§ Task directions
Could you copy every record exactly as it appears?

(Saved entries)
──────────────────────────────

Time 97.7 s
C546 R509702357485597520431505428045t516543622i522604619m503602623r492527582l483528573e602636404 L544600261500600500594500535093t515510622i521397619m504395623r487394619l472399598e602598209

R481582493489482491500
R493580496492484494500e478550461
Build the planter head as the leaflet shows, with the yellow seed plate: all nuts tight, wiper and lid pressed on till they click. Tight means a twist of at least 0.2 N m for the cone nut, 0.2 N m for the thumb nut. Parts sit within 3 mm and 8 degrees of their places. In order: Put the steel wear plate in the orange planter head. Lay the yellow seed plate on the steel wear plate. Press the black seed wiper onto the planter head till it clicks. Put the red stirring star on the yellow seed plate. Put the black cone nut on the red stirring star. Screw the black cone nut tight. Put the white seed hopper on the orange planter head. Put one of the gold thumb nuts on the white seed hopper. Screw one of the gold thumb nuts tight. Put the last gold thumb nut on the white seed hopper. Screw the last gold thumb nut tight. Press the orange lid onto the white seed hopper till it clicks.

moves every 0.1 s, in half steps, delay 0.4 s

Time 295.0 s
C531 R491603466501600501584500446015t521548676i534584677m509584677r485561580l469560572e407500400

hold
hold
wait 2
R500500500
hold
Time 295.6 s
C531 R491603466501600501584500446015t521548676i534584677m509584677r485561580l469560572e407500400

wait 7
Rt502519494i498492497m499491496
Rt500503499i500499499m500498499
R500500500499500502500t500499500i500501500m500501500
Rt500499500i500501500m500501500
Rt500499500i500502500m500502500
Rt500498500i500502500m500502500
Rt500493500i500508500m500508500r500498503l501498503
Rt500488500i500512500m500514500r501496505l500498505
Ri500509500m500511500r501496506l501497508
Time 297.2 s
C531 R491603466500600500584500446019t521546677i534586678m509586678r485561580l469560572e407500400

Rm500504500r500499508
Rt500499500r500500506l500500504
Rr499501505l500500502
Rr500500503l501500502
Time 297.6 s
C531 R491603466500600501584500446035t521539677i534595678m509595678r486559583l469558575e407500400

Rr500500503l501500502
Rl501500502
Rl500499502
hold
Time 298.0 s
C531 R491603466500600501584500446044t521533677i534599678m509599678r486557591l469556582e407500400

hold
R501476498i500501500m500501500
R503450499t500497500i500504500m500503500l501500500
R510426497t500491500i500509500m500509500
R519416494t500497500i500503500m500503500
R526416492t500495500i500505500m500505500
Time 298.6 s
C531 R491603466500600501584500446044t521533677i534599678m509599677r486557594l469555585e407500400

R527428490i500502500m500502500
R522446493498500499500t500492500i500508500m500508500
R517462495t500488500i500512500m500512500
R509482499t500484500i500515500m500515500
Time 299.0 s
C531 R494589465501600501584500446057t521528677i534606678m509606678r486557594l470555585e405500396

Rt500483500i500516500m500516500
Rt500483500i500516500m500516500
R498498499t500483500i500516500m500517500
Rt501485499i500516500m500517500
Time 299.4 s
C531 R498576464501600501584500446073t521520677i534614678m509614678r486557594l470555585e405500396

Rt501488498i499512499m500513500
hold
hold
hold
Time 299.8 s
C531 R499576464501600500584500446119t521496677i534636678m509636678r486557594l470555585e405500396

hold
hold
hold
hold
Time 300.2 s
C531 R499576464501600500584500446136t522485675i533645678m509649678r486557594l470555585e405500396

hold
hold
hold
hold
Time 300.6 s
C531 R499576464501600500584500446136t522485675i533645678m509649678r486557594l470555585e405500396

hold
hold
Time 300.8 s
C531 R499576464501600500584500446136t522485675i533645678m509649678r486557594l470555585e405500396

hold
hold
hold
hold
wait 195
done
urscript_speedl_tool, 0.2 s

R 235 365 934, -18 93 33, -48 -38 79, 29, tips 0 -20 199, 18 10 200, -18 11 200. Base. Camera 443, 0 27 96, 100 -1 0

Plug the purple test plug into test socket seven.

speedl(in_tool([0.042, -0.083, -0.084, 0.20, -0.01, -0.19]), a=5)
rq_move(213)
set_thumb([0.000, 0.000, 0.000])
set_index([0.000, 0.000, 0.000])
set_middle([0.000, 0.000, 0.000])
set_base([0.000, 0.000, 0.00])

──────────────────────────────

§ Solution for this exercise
Time 97.7 s
C546 R509702357485597520431505428045t516543622i522604619m503602623r492527582l483528573e602636404 L544600261500600500594500535093t515510622i521397619m504395623r487394619l472399598e602598209

R481582493489482491500
R493580496492484494500e478550461
Build the planter head as the leaflet shows, with the yellow seed plate: all nuts tight, wiper and lid pressed on till they click. Tight means a twist of at least 0.2 N m for the cone nut, 0.2 N m for the thumb nut. Parts sit within 3 mm and 8 degrees of their places. In order: Put the steel wear plate in the orange planter head. Lay the yellow seed plate on the steel wear plate. Press the black seed wiper onto the planter head till it clicks. Put the red stirring star on the yellow seed plate. Put the black cone nut on the red stirring star. Screw the black cone nut tight. Put the white seed hopper on the orange planter head. Put one of the gold thumb nuts on the white seed hopper. Screw one of the gold thumb nuts tight. Put the last gold thumb nut on the white seed hopper. Screw the last gold thumb nut tight. Press the orange lid onto the white seed hopper till it clicks.

moves every 0.1 s, in half steps, delay 0.4 s

Time 295.0 s
C531 R491603466501600501584500446015t521548676i534584677m509584677r485561580l469560572e407500400

hold
hold
wait 2
R500500500
hold
Time 295.6 s
C531 R491603466501600501584500446015t521548676i534584677m509584677r485561580l469560572e407500400

wait 7
Rt502519494i498492497m499491496
Rt500503499i500499499m500498499
R500500500499500502500t500499500i500501500m500501500
Rt500499500i500501500m500501500
Rt500499500i500502500m500502500
Rt500498500i500502500m500502500
Rt500493500i500508500m500508500r500498503l501498503
Rt500488500i500512500m500514500r501496505l500498505
Ri500509500m500511500r501496506l501497508
Time 297.2 s
C531 R491603466500600500584500446019t521546677i534586678m509586678r485561580l469560572e407500400

Rm500504500r500499508
Rt500499500r500500506l500500504
Rr499501505l500500502
Rr500500503l501500502
Time 297.6 s
C531 R491603466500600501584500446035t521539677i534595678m509595678r486559583l469558575e407500400

Rr500500503l501500502
Rl501500502
Rl500499502
hold
Time 298.0 s
C531 R491603466500600501584500446044t521533677i534599678m509599678r486557591l469556582e407500400

hold
R501476498i500501500m500501500
R503450499t500497500i500504500m500503500l501500500
R510426497t500491500i500509500m500509500
R519416494t500497500i500503500m500503500
R526416492t500495500i500505500m500505500
Time 298.6 s
C531 R491603466500600501584500446044t521533677i534599678m509599677r486557594l469555585e407500400

R527428490i500502500m500502500
R522446493498500499500t500492500i500508500m500508500
R517462495t500488500i500512500m500512500
R509482499t500484500i500515500m500515500
Time 299.0 s
C531 R494589465501600501584500446057t521528677i534606678m509606678r486557594l470555585e405500396

Rt500483500i500516500m500516500
Rt500483500i500516500m500516500
R498498499t500483500i500516500m500517500
Rt501485499i500516500m500517500
Time 299.4 s
C531 R498576464501600501584500446073t521520677i534614678m509614678r486557594l470555585e405500396

Rt501488498i499512499m500513500
hold
hold
hold
Time 299.8 s
C531 R499576464501600500584500446119t521496677i534636678m509636678r486557594l470555585e405500396

hold
hold
hold
hold
Time 300.2 s
C531 R499576464501600500584500446136t522485675i533645678m509649678r486557594l470555585e405500396

hold
hold
hold
hold
Time 300.6 s
C531 R499576464501600500584500446136t522485675i533645678m509649678r486557594l470555585e405500396

hold
hold
Time 300.8 s
C531 R499576464501600500584500446136t522485675i533645678m509649678r486557594l470555585e405500396

hold
hold
hold
hold
wait 195
done
urscript_speedl_tool, 0.2 s

R 235 365 934, -18 93 33, -48 -38 79, 29, tips 0 -20 199, 18 10 200, -18 11 200. Base. Camera 443, 0 27 96, 100 -1 0

Plug the purple test plug into test socket seven.

speedl(in_tool([0.042, -0.083, -0.084, 0.20, -0.01, -0.19]), a=5)
rq_move(213)
set_thumb([0.000, 0.000, 0.000])
set_index([0.000, 0.000, 0.000])
set_middle([0.000, 0.000, 0.000])
set_base([0.000, 0.000, 0.00])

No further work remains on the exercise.